Monday 16 July 2007

RUGBY: Only winner was New Zealand

Monday 16 July 2007

There should never be any honour in losing a test to New Zealand by 27 points, writes Keo in the Sunday edition of the Weekend Argus.

New Zealand have problems, but even with all their problems they won by 27 points in a test against the Springboks. So let’s not get too carried away with talk of bravery, courage and defensive heroics. The Boks still got a hiding in being beaten 33-6.

The scorline is flattering, but whether you get your points in the first 10 minutes or the last 10 minutes the game is played over 80 minutes. It would be too simplistic to suggest the Boks lack fitness and that is the reason they have not been competitive against the All Blacks in the final quarter. A more accurate assessment is that if you tackle more than you are tackled for the first 70 minutes and if you play with 14 men and not 15 for 10 of those minutes you are going to be the more fatigued side in the last 10 minutes.

In Durban Pedrie Wannenburg’s sin-binning influenced the outcome and in Christchurch the same player’s departure for 10 minutes expedited the inevitable conclusion, with New Zealand again beneficiaries of a superior class of player warming the bench.

Brendon Leonard, replacing Piri Weepu at scrumhalf in the 50th minute, provided the urgency in New Zealand’s attack. For South Africa there was no such luxury, although the Boks would have at least given themselves an attacking opportunity if they had started with Peter Grant at flyhalf.

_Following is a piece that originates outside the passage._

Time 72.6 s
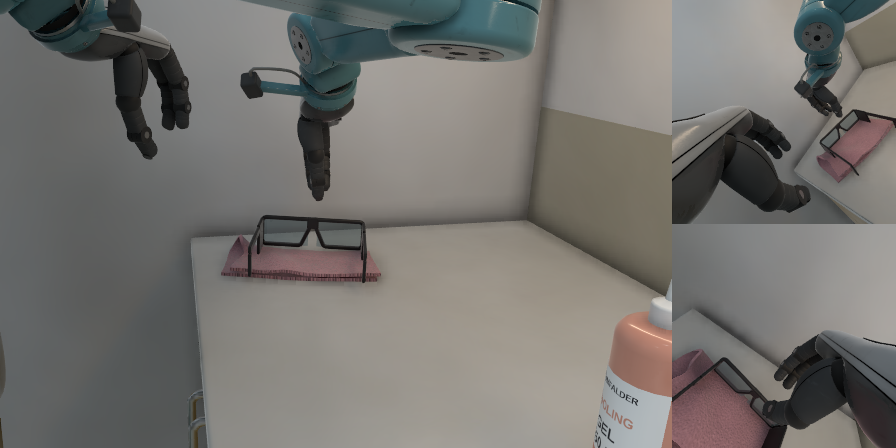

Instead Derick Hougaard got one more match to play himself out of the World Cup 30 and he surely must have succeeded. The first time he tried to attack from 30 metres out he got turned over and the Boks found themselves 30 metres out from their own tryline.

The Boks showed willingness to run the ball, but they did not have the backs to execute this intention. Their good intentions were not packaged with conviction. The All Blacks had the players to score tries but not the game plan. Too often the ball was moved laterally and the skip and long passes gave the Boks a crucial additional second to get back and scramble on defence.

The one on one tackling of the Boks was not as good as their scrambling, while New Zealand’s finishing was as ordinary as in the Melbourne test defeat against Australia. The same players made the same mistakes in throwing poor 50-50 passes and taking the wrong options.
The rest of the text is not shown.